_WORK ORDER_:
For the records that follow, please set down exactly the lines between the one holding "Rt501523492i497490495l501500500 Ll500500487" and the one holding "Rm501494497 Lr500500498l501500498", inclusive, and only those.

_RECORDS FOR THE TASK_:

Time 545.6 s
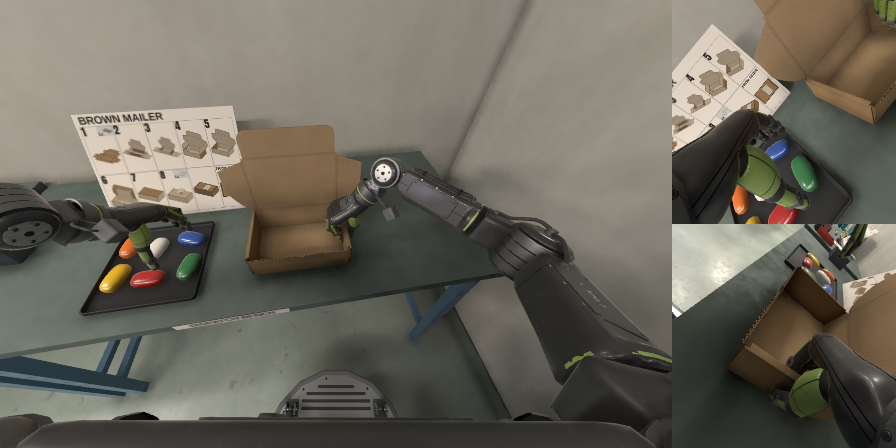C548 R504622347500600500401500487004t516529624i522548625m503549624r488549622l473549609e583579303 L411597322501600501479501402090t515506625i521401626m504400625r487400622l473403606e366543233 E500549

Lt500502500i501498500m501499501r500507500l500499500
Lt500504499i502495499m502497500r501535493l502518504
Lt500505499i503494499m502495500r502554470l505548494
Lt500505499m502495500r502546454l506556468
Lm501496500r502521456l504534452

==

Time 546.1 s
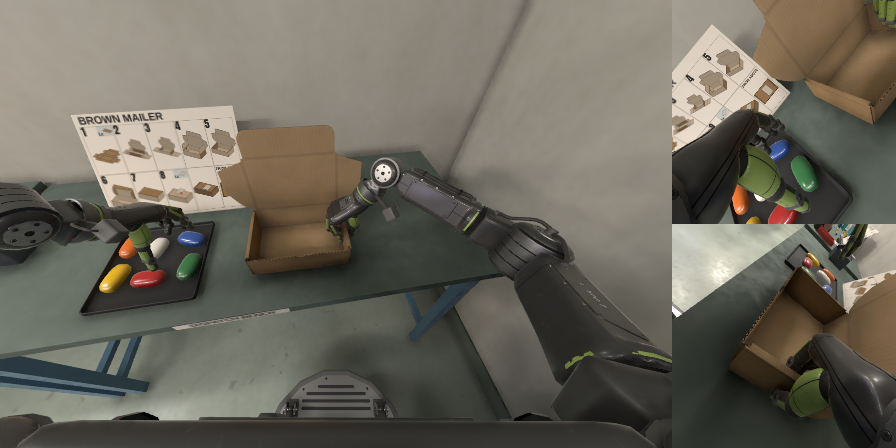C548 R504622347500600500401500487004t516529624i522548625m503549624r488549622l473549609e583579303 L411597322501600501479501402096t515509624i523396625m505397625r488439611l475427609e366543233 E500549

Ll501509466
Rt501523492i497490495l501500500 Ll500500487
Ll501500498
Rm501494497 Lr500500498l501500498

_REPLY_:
Rt501523492i497490495l501500500 Ll500500487
Ll501500498
Rm501494497 Lr500500498l501500498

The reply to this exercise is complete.